Comme j'étais heureux sous un arbre en fleurs.
Je croyais souffrir et j'écoutais
des enfants qui voulaient embrasser un chien.
Leur répondait un jappement -- un rire
insolent me rendait encore plus triste.
Puis tout se perdait dans la lumière,
il me restait à écouter le baiser.
PP. 66-67
2.
Autres poèmes
1927 - 1977
Poèmes
Poésie
1927 - 1957
lo vivere vorrei addormentato
entro il dolce rumore della vita.
Vivre je voudrais endormi
dans la douce rumeur de la vie
PP. 108-109
Leggera piomba sul bene e sul male
la loro dolce fretta di godere.
Légère, tombe sur le bien et sur le mal
leur douce hâte de jouir.
PP. 122-123
Etrangetés
Stanezze
1957 - 1977
Alfio che un treno porta assai lontano.
Dove porti i tuoi occhi dolorosi
e tanta lieti insieme? Adesso è l'alba
e già tanta lontana pare la sera
che da poco è trascorsa con noi. La sera
in cui non hai voluto darmi
quello che solo meritavo, quello
che non dato m'incendia cuore e mente
al tal punto che l'alba o la sera od il giorno
fanno una confusione
in cui vedo soltanto il tuo lume.
Alfio qu'un train emporte très loin.
Où portes-tu ton regard douloureux
et si gai à la fois? A présent c'est l'aube
et semble déjà si loin le soir
qui avec nous est passé depuis peu. Le soir
où tu n'as voulu me donner
la seule chose que je méritais, qui
de n'être donnée m'incendie coeur et esprit
à tel point que l'aube le soir le jour
créent une confusion
où je ne vois que ta lumière.
PP. 154-155
Sandro Penna, Croix et Délice & autres poèmes,
édition bilingue italien-français, traduction de Bernard Simeone,
suivi de
"Le monde poétique de Sandro Penna", textes [bilingues également, ndlr]

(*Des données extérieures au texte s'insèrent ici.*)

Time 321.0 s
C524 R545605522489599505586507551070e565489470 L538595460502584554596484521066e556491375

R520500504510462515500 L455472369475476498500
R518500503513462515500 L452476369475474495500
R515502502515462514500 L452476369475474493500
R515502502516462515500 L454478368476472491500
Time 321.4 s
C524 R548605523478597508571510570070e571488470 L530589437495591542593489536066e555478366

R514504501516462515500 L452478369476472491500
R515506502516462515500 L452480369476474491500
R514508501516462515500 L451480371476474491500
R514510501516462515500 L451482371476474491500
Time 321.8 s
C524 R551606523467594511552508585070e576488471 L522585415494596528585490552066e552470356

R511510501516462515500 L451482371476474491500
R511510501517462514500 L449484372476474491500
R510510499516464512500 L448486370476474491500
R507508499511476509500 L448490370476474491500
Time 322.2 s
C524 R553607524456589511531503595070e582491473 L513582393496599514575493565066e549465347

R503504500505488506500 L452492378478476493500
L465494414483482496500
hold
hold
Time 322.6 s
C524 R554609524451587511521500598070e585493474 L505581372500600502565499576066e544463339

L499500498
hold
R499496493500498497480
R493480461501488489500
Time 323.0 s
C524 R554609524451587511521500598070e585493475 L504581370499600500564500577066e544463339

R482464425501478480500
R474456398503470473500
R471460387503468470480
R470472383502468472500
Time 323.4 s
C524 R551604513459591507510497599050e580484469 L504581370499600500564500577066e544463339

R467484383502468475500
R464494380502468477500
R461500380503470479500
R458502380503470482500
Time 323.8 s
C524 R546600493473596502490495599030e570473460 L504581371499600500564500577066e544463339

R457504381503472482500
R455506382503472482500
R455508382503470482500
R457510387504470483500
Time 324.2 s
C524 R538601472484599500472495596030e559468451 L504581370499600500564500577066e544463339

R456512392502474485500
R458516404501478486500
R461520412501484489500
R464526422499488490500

de Natalia Ginzburg, Amelia Rosselli et Pier Paolo Pasolini,
Ypsilon éditeur, Paris, 2018.
Vivant hors de toutes les lois que le temps détermine et impose, ne connaissant dans son univers ni classes sociales ni structures idéologiques, conservant et ayant toujours conservé une parfaite et limpide indifférence à l'égard du pouvoir, entretenant avec les vivants et les morts, les puissants et les faibles, un rapport d'absolue simplicité et d'égalité, il est un des êtres humains les plus libres qui aient jamais existé. Jamais il ne s'est laissé dominer par l'idée d'autrui ; jamais il n'est devenu l'esclave d'une idée à la mode ; jamais il n'a plié ni ne s'est rabougri jusqu'à être ou penser selon un modèle fourni par autrui ou dans l'air du temps. Il n'a jamais réclamé le bonheur mais seulement ses miettes et centimes, ayant la faculté de contempler dans ces miettes et centimes, l'infini de l'univers et le sens de la vie humaine ; et de cette faculté provient le don de sa poésie, généreux et douloureux, né dans le sang, la misère, la solitude et les larmes.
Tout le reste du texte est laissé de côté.